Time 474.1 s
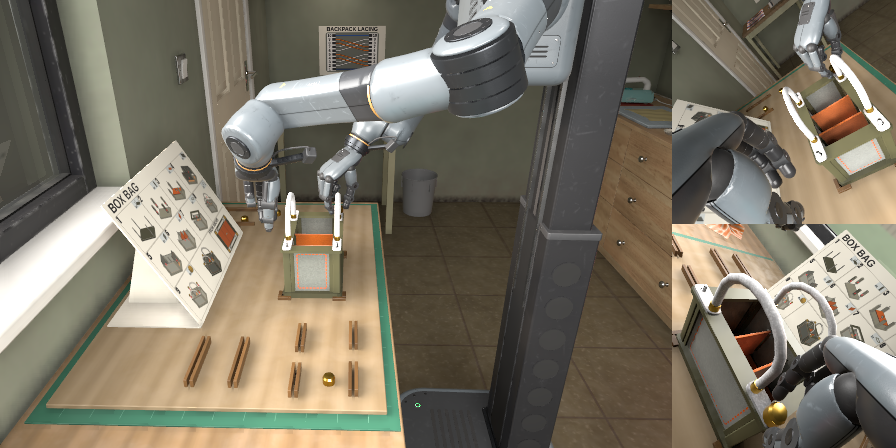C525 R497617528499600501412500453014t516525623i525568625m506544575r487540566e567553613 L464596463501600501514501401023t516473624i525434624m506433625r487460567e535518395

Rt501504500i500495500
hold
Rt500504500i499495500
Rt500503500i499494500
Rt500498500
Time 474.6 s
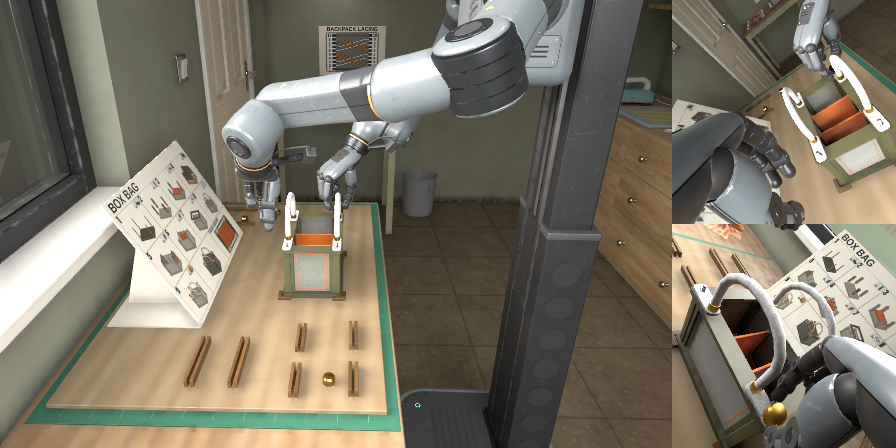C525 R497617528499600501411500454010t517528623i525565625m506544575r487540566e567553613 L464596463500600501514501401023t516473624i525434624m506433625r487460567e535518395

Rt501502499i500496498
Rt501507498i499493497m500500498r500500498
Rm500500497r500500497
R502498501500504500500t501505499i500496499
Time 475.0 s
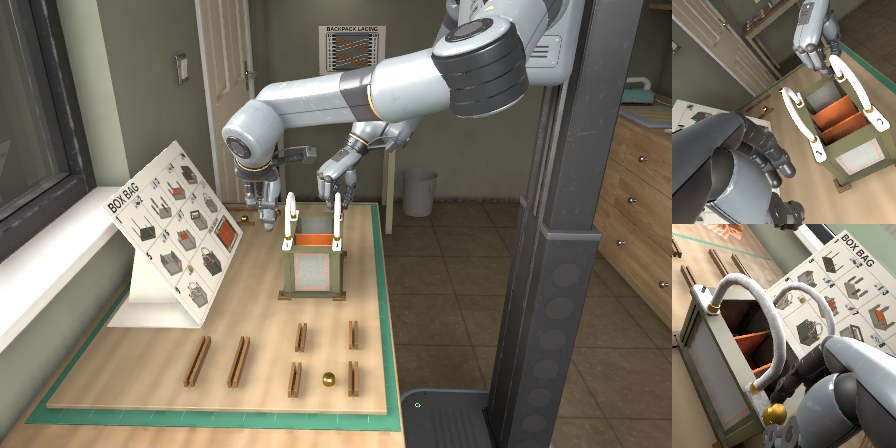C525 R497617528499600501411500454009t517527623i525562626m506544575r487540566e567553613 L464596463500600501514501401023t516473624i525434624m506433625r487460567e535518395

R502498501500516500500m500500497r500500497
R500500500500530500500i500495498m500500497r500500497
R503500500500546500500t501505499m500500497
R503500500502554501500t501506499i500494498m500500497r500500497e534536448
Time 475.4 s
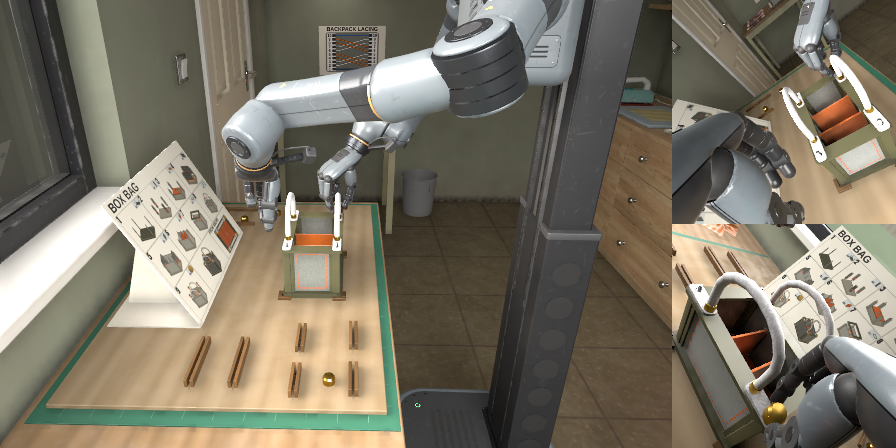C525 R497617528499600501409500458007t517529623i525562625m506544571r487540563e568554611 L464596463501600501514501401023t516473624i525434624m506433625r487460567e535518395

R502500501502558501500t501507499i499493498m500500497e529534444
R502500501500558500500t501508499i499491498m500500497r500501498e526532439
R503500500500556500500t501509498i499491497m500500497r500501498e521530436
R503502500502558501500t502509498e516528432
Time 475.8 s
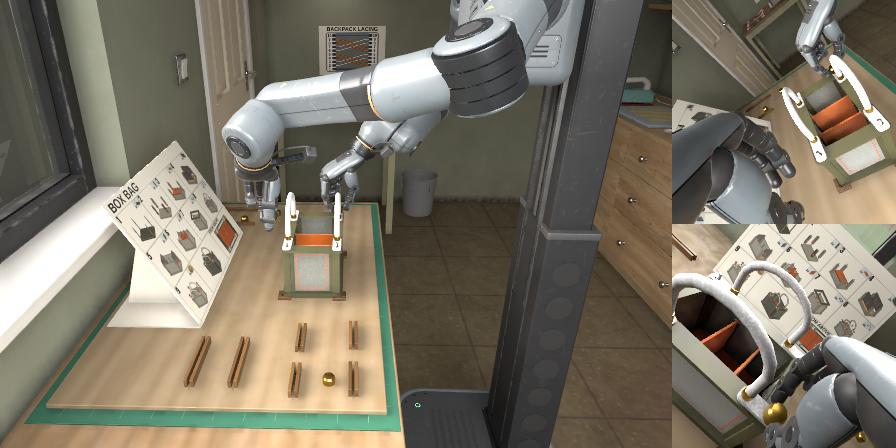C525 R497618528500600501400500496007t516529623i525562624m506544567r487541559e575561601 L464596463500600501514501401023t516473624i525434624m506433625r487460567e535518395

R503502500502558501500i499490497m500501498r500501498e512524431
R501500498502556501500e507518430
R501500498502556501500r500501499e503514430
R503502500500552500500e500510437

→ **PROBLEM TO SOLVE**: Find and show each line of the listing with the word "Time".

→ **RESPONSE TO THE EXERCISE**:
Time 474.1 s
Time 474.6 s
Time 475.0 s
Time 475.4 s
Time 475.8 s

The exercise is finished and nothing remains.